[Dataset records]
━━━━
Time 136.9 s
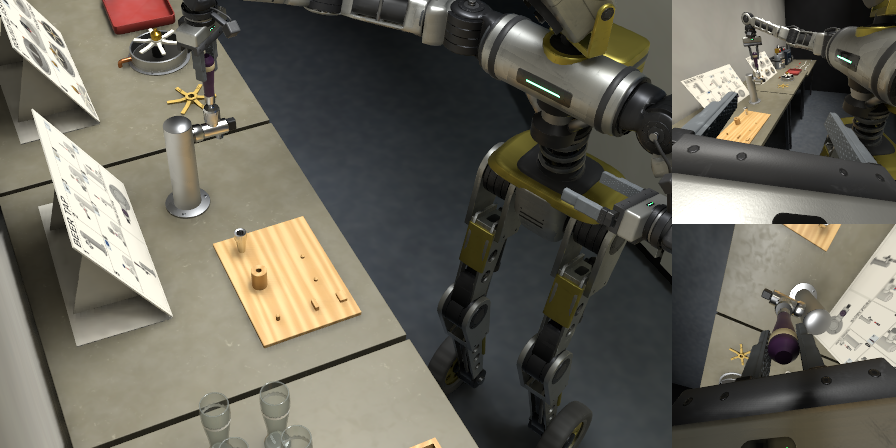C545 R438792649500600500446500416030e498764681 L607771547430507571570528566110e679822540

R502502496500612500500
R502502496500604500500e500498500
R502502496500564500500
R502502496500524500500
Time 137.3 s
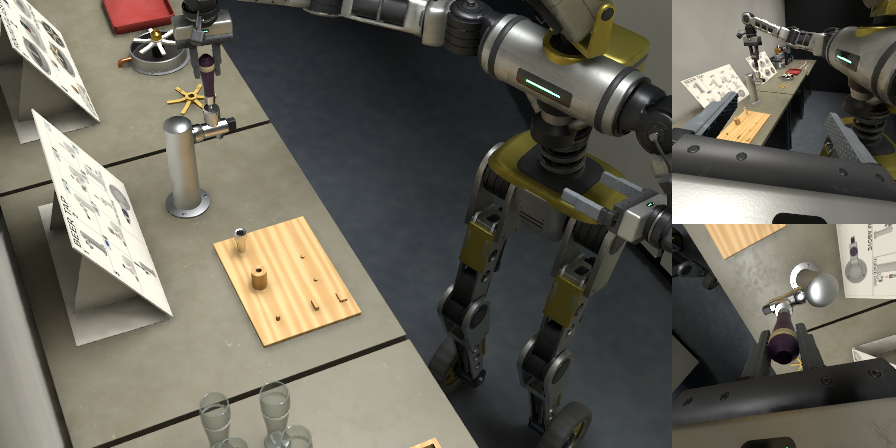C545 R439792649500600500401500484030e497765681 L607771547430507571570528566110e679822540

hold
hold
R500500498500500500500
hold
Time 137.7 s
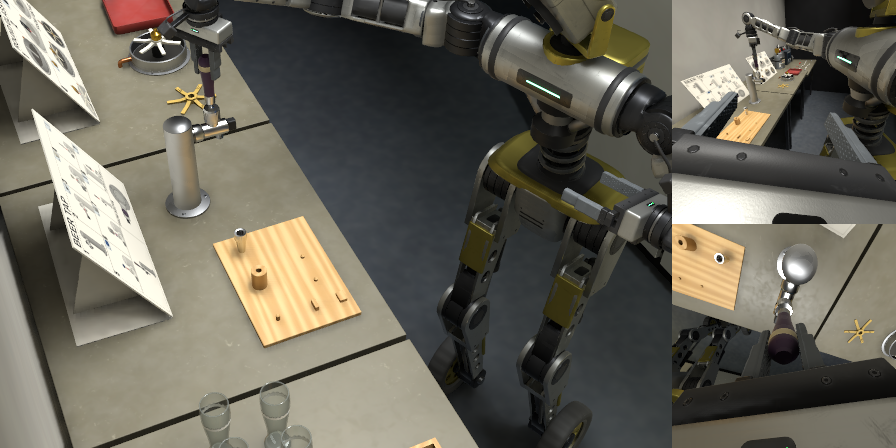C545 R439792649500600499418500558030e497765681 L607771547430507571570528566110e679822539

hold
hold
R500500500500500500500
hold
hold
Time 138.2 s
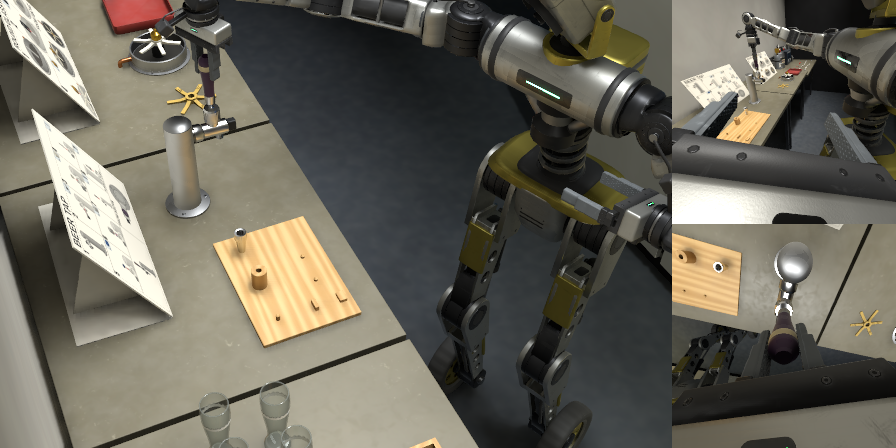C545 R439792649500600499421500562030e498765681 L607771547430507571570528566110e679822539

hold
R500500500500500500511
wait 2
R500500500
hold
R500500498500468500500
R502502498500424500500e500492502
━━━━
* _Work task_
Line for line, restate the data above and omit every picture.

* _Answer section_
Time 136.9 s
C545 R438792649500600500446500416030e498764681 L607771547430507571570528566110e679822540

R502502496500612500500
R502502496500604500500e500498500
R502502496500564500500
R502502496500524500500
Time 137.3 s
C545 R439792649500600500401500484030e497765681 L607771547430507571570528566110e679822540

hold
hold
R500500498500500500500
hold
Time 137.7 s
C545 R439792649500600499418500558030e497765681 L607771547430507571570528566110e679822539

hold
hold
R500500500500500500500
hold
hold
Time 138.2 s
C545 R439792649500600499421500562030e498765681 L607771547430507571570528566110e679822539

hold
R500500500500500500511
wait 2
R500500500
hold
R500500498500468500500
R502502498500424500500e500492502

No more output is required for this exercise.